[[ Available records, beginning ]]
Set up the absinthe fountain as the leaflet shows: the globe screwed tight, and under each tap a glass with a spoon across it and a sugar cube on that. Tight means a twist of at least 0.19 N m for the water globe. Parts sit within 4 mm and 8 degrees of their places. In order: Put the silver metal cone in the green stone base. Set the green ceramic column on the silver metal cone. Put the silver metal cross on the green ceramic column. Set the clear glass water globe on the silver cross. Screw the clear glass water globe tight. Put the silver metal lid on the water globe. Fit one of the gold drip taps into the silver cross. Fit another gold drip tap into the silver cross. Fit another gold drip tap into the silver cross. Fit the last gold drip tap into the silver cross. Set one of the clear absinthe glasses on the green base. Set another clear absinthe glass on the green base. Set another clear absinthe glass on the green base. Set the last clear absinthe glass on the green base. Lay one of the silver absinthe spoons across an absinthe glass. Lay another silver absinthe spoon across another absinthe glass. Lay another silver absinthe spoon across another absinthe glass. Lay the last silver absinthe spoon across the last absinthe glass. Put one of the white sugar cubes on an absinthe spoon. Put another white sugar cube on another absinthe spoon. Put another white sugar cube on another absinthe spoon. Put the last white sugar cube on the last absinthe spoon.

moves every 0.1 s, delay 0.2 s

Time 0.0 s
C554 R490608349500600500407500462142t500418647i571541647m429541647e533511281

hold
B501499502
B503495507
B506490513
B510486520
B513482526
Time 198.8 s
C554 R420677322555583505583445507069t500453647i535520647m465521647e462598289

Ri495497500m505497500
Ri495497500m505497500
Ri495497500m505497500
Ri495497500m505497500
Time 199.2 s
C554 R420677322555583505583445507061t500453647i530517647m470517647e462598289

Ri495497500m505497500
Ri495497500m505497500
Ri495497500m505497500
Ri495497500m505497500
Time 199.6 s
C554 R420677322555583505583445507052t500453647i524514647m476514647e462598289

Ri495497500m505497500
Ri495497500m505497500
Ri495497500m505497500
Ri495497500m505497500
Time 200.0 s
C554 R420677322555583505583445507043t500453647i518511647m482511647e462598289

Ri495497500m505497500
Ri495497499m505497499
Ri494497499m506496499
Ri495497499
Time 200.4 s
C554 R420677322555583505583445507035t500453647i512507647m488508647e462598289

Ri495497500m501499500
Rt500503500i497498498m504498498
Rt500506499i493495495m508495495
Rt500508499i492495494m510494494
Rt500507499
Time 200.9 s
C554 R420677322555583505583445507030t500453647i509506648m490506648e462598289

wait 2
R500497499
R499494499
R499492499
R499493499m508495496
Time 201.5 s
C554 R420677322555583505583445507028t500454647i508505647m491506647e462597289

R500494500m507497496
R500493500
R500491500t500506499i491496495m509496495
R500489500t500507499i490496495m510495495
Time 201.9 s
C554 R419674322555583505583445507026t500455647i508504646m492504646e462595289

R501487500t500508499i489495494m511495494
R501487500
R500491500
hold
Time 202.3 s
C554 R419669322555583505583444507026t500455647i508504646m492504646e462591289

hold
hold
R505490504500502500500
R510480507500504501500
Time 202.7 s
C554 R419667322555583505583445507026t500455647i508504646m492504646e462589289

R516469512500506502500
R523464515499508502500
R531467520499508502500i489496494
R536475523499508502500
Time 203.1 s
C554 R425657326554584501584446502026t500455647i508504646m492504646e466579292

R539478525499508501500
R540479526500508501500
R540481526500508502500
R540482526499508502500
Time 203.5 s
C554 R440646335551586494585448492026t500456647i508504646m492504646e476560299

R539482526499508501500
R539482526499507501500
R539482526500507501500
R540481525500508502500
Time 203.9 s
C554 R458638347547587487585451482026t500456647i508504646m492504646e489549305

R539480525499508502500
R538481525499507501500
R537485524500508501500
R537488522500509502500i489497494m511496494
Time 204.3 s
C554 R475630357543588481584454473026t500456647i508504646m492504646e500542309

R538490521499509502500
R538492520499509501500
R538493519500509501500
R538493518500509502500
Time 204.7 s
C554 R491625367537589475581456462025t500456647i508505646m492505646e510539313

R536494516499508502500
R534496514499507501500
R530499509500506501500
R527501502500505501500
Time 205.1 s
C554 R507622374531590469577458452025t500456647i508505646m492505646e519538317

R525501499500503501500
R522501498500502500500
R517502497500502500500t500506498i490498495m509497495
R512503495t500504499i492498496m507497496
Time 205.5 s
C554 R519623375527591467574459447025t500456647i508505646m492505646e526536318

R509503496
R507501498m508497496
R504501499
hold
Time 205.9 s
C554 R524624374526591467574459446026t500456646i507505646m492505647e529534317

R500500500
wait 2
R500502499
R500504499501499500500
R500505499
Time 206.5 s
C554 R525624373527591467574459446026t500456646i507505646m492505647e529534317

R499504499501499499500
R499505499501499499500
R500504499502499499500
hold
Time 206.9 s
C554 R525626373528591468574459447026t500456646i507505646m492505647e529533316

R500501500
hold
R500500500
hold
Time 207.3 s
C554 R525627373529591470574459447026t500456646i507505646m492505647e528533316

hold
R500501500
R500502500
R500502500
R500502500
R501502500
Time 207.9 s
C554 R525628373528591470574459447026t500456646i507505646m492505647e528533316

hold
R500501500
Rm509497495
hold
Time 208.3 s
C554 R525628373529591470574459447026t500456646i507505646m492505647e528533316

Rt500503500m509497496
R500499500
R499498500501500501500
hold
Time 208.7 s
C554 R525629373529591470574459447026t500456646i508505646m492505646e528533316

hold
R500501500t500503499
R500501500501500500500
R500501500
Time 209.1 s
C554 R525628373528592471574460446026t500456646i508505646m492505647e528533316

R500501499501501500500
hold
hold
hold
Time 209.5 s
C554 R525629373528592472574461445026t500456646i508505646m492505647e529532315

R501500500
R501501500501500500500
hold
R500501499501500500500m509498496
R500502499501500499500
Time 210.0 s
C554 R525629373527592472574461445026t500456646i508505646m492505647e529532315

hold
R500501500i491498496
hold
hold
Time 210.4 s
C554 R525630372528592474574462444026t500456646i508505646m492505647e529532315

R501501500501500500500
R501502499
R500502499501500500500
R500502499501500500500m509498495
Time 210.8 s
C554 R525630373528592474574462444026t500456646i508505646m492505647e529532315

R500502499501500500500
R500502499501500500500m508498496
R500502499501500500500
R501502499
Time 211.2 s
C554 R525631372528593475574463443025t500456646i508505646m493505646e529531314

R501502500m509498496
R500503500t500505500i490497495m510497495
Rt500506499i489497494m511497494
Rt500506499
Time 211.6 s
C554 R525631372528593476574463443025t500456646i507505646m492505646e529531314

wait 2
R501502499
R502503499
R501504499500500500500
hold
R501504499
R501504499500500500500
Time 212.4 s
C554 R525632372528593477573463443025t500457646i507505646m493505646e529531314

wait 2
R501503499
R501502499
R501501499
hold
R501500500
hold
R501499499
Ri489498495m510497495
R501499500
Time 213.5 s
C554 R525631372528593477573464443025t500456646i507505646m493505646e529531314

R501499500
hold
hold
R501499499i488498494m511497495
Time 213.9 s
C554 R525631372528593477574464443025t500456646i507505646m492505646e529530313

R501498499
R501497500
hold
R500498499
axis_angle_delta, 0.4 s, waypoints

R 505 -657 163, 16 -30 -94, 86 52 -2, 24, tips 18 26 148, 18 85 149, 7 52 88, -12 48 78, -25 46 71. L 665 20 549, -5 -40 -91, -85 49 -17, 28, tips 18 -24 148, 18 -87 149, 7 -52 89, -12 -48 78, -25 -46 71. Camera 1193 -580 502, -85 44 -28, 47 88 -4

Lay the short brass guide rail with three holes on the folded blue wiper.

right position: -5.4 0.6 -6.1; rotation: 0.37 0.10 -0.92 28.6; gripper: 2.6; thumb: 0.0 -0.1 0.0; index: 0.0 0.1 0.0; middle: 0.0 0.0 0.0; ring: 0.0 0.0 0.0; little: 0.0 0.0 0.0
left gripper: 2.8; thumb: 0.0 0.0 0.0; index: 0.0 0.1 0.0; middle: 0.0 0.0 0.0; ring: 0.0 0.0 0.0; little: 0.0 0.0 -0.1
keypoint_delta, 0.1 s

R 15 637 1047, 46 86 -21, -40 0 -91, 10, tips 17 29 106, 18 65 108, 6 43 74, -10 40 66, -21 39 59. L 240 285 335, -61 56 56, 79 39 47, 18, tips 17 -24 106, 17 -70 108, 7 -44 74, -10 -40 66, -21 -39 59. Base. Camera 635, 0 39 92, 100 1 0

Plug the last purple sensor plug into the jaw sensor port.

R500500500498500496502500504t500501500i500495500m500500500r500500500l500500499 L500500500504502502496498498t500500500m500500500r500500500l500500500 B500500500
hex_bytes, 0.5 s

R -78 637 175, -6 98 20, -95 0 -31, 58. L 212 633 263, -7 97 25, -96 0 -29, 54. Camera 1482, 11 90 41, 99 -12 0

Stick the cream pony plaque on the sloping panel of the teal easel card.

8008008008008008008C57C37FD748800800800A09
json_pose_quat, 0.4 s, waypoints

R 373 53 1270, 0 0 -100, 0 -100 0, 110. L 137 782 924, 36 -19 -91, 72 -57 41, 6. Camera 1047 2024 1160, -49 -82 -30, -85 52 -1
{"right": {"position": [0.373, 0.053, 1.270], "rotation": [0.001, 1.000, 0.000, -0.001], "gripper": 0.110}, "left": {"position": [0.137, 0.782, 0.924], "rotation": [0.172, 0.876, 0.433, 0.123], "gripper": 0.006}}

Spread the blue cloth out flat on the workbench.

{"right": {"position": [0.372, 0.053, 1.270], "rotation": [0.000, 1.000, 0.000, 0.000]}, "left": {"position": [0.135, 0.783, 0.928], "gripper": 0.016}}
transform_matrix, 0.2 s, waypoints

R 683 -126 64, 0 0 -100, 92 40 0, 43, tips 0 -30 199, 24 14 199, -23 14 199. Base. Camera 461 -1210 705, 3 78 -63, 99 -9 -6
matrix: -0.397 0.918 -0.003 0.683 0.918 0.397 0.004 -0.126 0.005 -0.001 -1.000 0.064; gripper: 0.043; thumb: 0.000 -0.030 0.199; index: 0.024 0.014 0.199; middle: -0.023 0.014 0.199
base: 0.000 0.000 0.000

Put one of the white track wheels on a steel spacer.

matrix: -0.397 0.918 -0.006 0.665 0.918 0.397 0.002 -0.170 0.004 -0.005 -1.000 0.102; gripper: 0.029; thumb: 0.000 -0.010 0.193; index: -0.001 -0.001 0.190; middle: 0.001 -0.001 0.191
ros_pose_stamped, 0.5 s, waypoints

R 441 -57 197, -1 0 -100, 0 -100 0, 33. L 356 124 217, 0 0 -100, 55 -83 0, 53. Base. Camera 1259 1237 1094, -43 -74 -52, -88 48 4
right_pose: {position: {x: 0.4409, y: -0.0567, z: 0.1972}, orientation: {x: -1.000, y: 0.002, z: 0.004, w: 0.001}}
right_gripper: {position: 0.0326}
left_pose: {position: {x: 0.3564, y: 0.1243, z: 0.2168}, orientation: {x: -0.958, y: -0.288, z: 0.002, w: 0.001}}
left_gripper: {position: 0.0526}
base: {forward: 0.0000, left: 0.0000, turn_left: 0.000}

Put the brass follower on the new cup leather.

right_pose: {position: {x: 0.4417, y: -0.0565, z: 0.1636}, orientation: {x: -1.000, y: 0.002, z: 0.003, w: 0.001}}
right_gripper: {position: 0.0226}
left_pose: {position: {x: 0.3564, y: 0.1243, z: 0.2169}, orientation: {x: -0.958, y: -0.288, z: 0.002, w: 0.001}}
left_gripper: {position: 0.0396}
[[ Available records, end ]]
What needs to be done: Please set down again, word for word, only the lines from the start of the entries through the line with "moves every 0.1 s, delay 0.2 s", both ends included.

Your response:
Set up the absinthe fountain as the leaflet shows: the globe screwed tight, and under each tap a glass with a spoon across it and a sugar cube on that. Tight means a twist of at least 0.19 N m for the water globe. Parts sit within 4 mm and 8 degrees of their places. In order: Put the silver metal cone in the green stone base. Set the green ceramic column on the silver metal cone. Put the silver metal cross on the green ceramic column. Set the clear glass water globe on the silver cross. Screw the clear glass water globe tight. Put the silver metal lid on the water globe. Fit one of the gold drip taps into the silver cross. Fit another gold drip tap into the silver cross. Fit another gold drip tap into the silver cross. Fit the last gold drip tap into the silver cross. Set one of the clear absinthe glasses on the green base. Set another clear absinthe glass on the green base. Set another clear absinthe glass on the green base. Set the last clear absinthe glass on the green base. Lay one of the silver absinthe spoons across an absinthe glass. Lay another silver absinthe spoon across another absinthe glass. Lay another silver absinthe spoon across another absinthe glass. Lay the last silver absinthe spoon across the last absinthe glass. Put one of the white sugar cubes on an absinthe spoon. Put another white sugar cube on another absinthe spoon. Put another white sugar cube on another absinthe spoon. Put the last white sugar cube on the last absinthe spoon.

moves every 0.1 s, delay 0.2 s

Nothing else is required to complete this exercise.